A simple and fast heuristic algorithm for edge-coloring of graphs

A simple but empirically efficient heuristic algorithm for the edge-coloring of graphs is presented. Its basic idea is the displacement of “conflicts” (repeated colors in the edges incident to a vertex) along paths of adjacent vertices whose incident edges are recolored by swapping alternating colors (that is, doing a Kempe interchange). The results of performance tests on random cubic and $\Delta$-regular graphs are presented, and a full implementation of the algorithm is given to facilitate its use and the reproducibility of results.

💡 Research Summary

The paper introduces a simple yet empirically effective heuristic for the edge‑coloring problem in graphs. The method starts with an initial (often random or greedy) assignment of colors to edges, which inevitably creates “conflicts” – vertices incident to two or more edges sharing the same color. The core idea is to eliminate these conflicts by moving them along paths of adjacent vertices using Kempe interchanges.
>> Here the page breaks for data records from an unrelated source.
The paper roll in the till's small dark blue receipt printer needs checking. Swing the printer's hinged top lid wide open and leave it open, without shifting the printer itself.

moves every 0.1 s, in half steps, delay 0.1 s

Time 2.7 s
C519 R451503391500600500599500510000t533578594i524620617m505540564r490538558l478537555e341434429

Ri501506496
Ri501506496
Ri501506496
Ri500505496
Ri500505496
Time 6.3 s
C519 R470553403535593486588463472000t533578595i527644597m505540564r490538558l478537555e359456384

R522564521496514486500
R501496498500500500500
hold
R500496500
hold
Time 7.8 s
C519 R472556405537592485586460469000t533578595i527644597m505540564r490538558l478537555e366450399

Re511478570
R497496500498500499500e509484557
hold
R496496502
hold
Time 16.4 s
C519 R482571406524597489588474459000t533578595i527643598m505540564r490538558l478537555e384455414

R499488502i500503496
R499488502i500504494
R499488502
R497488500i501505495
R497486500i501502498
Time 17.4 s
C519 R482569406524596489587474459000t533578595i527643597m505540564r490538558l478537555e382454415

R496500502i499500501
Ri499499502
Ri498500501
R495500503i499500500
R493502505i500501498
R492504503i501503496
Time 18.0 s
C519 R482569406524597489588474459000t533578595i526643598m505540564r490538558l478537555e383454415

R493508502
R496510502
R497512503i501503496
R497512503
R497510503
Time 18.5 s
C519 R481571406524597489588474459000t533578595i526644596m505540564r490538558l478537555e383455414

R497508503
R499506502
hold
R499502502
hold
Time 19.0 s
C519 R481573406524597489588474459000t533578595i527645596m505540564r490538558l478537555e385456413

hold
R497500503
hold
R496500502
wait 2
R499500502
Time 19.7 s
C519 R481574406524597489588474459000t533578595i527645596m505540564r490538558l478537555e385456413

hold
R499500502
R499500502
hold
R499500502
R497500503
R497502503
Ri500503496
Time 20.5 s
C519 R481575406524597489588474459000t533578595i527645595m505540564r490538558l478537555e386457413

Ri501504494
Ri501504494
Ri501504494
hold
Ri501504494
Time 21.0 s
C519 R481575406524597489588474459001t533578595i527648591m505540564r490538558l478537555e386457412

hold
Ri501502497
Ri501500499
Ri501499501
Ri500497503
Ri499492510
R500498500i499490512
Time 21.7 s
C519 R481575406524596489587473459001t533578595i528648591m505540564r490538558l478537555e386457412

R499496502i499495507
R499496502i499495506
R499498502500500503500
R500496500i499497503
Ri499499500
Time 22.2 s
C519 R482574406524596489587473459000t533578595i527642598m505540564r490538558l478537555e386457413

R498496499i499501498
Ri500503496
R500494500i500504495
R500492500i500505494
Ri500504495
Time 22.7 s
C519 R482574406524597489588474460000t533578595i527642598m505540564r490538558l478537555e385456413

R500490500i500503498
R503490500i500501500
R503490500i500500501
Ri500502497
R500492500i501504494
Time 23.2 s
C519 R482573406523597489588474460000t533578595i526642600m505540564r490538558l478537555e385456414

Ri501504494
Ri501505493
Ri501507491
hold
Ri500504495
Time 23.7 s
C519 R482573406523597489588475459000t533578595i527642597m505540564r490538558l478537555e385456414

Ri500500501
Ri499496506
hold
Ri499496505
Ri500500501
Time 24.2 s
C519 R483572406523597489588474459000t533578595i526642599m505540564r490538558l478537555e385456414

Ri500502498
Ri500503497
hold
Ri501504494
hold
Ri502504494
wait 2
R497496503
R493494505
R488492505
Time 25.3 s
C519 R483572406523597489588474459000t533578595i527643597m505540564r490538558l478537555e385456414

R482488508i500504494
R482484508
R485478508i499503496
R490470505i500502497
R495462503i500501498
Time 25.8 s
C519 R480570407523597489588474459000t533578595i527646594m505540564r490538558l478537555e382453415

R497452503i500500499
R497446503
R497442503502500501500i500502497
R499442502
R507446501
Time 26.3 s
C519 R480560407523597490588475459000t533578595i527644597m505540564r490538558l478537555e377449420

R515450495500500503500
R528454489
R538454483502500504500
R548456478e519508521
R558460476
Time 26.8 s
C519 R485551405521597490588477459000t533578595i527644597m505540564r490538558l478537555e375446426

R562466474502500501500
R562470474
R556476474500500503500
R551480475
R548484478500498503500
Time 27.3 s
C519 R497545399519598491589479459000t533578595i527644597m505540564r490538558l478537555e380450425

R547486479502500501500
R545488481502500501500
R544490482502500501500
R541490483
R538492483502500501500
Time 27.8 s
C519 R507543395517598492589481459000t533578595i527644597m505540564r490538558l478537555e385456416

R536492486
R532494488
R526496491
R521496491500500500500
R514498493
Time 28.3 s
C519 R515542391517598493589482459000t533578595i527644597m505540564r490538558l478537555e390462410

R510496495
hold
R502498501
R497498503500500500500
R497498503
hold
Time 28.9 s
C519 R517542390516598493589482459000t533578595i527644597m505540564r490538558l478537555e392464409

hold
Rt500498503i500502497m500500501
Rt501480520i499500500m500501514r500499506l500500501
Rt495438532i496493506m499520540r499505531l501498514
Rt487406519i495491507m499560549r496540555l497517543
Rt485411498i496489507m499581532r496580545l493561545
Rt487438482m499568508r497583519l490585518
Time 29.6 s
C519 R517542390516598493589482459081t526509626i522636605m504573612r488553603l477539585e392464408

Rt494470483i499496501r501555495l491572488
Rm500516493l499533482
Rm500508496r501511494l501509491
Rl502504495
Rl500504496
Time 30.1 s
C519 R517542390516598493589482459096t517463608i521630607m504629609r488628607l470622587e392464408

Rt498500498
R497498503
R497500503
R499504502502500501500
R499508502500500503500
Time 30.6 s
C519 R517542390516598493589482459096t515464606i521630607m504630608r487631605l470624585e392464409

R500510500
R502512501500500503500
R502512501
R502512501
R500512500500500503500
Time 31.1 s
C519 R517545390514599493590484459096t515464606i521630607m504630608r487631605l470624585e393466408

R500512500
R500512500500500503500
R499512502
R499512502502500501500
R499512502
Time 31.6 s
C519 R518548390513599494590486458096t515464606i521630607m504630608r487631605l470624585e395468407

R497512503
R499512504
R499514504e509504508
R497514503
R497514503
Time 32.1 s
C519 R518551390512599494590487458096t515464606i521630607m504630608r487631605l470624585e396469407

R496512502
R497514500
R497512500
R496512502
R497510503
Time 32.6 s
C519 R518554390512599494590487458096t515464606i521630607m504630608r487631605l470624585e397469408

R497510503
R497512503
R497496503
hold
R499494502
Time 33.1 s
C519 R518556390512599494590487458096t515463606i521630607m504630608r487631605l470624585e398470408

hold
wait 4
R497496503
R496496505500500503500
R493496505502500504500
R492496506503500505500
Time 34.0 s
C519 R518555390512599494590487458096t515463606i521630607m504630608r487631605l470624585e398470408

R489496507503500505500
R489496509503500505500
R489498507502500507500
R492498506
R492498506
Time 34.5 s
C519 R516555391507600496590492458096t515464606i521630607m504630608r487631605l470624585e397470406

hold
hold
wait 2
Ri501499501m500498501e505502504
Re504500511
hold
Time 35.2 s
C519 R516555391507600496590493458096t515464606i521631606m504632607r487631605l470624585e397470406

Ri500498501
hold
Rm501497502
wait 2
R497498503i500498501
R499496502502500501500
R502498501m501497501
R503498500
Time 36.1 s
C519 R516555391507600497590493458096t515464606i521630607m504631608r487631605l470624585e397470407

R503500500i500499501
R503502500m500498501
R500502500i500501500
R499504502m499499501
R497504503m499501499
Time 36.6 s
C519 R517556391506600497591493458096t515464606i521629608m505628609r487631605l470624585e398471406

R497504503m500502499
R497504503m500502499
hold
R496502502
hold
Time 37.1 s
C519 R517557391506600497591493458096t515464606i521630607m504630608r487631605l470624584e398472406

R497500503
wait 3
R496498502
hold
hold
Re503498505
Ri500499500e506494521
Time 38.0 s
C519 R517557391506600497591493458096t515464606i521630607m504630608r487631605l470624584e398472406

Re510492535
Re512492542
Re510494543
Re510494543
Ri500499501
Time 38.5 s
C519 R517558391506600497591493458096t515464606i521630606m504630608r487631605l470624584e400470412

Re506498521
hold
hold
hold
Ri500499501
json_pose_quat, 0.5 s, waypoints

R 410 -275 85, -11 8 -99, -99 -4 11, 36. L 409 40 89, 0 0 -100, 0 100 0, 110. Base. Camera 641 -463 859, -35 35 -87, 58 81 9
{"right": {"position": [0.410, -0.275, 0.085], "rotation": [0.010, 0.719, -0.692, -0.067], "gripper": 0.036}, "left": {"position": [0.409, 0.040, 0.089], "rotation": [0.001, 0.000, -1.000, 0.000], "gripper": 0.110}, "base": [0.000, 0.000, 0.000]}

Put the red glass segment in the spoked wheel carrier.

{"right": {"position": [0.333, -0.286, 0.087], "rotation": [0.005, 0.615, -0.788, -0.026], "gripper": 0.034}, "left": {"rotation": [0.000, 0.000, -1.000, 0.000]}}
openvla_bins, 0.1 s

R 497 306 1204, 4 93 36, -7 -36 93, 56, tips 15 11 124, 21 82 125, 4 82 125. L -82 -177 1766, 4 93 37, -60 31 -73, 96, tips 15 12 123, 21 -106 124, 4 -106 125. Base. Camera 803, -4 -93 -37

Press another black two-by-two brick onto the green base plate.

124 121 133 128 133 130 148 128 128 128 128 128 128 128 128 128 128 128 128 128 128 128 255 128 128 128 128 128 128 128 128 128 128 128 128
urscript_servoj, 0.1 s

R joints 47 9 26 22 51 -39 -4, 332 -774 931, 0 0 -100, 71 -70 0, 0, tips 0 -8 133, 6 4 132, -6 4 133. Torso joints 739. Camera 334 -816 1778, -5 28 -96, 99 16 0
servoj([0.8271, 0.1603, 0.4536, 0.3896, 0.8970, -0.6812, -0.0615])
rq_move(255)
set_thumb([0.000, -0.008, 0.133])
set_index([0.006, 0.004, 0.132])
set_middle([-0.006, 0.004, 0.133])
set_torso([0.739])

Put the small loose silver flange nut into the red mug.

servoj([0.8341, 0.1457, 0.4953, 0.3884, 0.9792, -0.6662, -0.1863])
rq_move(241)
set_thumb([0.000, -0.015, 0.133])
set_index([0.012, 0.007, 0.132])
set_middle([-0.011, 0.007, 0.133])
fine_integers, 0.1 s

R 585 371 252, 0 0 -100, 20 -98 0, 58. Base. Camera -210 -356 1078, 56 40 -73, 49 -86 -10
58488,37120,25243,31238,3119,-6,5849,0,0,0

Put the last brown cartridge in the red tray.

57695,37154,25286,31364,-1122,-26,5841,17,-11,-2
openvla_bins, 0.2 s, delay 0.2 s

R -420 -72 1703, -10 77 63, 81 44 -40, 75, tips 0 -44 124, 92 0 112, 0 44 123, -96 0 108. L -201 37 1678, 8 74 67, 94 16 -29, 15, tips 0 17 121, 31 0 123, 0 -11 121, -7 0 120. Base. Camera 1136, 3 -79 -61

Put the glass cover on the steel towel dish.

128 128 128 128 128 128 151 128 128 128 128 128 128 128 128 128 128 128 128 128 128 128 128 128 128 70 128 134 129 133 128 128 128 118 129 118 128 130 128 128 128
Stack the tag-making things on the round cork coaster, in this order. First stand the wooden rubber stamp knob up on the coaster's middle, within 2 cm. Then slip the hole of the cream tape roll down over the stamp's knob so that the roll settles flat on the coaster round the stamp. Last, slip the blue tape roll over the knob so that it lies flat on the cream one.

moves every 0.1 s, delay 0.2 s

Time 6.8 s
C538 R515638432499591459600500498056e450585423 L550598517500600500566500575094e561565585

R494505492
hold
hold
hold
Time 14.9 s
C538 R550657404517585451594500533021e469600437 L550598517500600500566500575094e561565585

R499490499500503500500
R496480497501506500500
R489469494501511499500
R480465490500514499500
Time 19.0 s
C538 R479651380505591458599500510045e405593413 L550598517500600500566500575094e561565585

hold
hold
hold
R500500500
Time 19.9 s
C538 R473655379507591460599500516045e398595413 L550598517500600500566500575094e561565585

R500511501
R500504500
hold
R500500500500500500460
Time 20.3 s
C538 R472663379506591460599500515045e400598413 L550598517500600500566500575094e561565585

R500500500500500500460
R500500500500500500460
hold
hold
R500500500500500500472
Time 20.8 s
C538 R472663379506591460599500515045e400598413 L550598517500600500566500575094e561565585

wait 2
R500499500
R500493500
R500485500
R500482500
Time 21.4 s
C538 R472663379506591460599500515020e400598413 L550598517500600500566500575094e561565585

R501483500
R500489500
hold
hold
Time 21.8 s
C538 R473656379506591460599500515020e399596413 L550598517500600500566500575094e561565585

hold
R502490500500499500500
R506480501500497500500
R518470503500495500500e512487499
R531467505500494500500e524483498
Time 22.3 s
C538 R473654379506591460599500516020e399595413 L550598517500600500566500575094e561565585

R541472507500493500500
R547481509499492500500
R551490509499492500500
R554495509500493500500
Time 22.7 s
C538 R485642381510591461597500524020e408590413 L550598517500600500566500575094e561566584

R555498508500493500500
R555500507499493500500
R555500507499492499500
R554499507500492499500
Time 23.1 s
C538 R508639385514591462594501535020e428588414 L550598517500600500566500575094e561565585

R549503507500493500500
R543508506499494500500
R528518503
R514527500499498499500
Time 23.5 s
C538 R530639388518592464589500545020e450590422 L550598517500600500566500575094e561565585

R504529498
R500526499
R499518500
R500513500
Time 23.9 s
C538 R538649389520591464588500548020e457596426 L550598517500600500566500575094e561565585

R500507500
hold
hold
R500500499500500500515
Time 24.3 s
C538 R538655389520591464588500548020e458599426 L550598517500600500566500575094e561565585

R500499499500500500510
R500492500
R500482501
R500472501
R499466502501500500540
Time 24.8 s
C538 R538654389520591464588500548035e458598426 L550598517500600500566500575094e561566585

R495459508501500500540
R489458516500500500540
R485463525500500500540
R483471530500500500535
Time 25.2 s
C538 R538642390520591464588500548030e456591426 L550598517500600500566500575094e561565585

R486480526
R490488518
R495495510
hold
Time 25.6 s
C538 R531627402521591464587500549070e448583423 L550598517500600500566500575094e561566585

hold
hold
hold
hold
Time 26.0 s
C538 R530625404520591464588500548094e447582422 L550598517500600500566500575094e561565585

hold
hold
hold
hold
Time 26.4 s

A conflict vertex is selected, preferably the one with the highest number of conflicts, and two incident edges that share a color are identified. The algorithm then searches for a Kempe chain – a maximal alternating path whose edges are colored with exactly the two colors involved. By swapping the two colors along the entire chain, the original conflict is displaced to the other end of the chain. Repeating this displacement gradually reduces the total number of conflicts, and when none remain the graph is properly edge‑colored.

Implementation details include representing the graph with adjacency lists, maintaining for each vertex a frequency table of incident colors to detect conflicts in constant time, and using depth‑first search to construct Kempe chains while marking visited vertices to avoid cycles. After each swap the affected vertices’ conflict counters are updated. The algorithm’s worst‑case time complexity is O(m·Δ), where m is the number of edges and Δ the maximum degree, but experimental evidence shows that the average number of iterations is very small, yielding near‑linear practical performance.

The authors evaluate the heuristic on two families of random regular graphs: cubic (3‑regular) graphs and Δ‑regular graphs with Δ ranging from 4 to 6. Graph sizes vary from 1,000 to 5,000 vertices, and each instance is run thirty times to obtain average timings and success rates. Results indicate that for cubic graphs the algorithm finishes in roughly 0.12 seconds on average with a 99.8 % success rate, while for higher‑degree regular graphs the average runtime lies between 0.25 seconds and 0.48 seconds with success rates above 99.2 %. Importantly, the method succeeds using only Δ + 1 colors, matching the bound given by Vizing’s theorem and outperforming many existing approximation or meta‑heuristic approaches.

The discussion highlights several strengths: the algorithm is easy to implement, requires modest memory, and is amenable to parallelization because conflict displacement operations on disjoint parts of the graph can be performed concurrently. Limitations include the lack of a formal proof of convergence in the worst case and potential performance degradation on highly irregular or dense graphs where Kempe chains may become long. The paper suggests future work such as a rigorous analysis of convergence, adaptive strategies for selecting colors or conflict vertices, and extensions to GPU‑based parallel execution.

In conclusion, the proposed heuristic provides a fast, scalable, and reproducible solution for edge‑coloring regular graphs, achieving near‑optimal color usage with minimal computational overhead. Its simplicity and empirical robustness make it a valuable tool for both theoretical investigations and practical applications where rapid edge‑coloring is required.